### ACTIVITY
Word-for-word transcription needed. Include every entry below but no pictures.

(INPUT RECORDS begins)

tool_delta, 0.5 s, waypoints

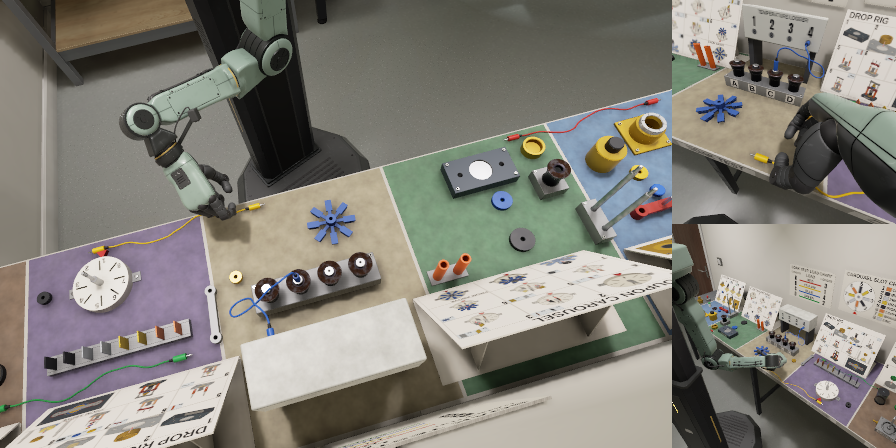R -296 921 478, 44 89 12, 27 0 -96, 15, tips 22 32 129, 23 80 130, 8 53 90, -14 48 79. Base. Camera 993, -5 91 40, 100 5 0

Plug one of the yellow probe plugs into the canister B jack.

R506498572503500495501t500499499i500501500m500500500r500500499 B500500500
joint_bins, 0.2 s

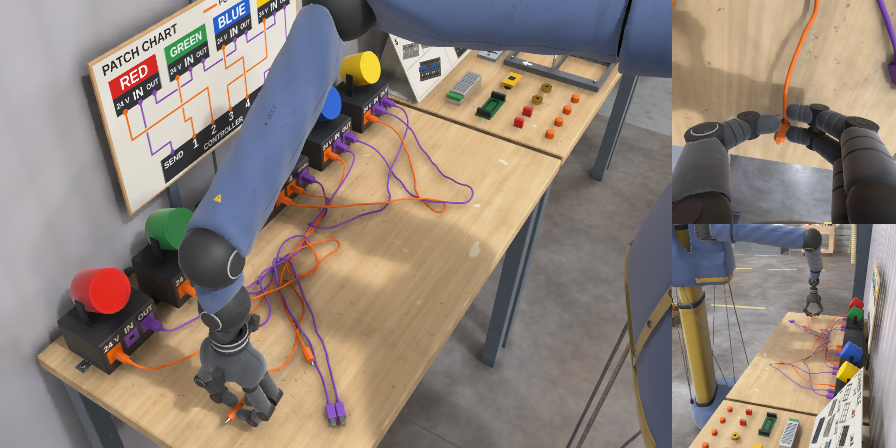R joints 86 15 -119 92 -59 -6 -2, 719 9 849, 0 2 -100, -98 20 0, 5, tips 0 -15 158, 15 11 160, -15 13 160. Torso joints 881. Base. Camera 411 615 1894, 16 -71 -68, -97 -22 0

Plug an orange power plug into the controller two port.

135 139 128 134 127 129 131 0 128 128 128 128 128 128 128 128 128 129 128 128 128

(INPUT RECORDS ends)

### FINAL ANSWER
tool_delta, 0.5 s, waypoints

R -296 921 478, 44 89 12, 27 0 -96, 15, tips 22 32 129, 23 80 130, 8 53 90, -14 48 79. Base. Camera 993, -5 91 40, 100 5 0

Plug one of the yellow probe plugs into the canister B jack.

R506498572503500495501t500499499i500501500m500500500r500500499 B500500500
joint_bins, 0.2 s

R joints 86 15 -119 92 -59 -6 -2, 719 9 849, 0 2 -100, -98 20 0, 5, tips 0 -15 158, 15 11 160, -15 13 160. Torso joints 881. Base. Camera 411 615 1894, 16 -71 -68, -97 -22 0

Plug an orange power plug into the controller two port.

135 139 128 134 127 129 131 0 128 128 128 128 128 128 128 128 128 129 128 128 128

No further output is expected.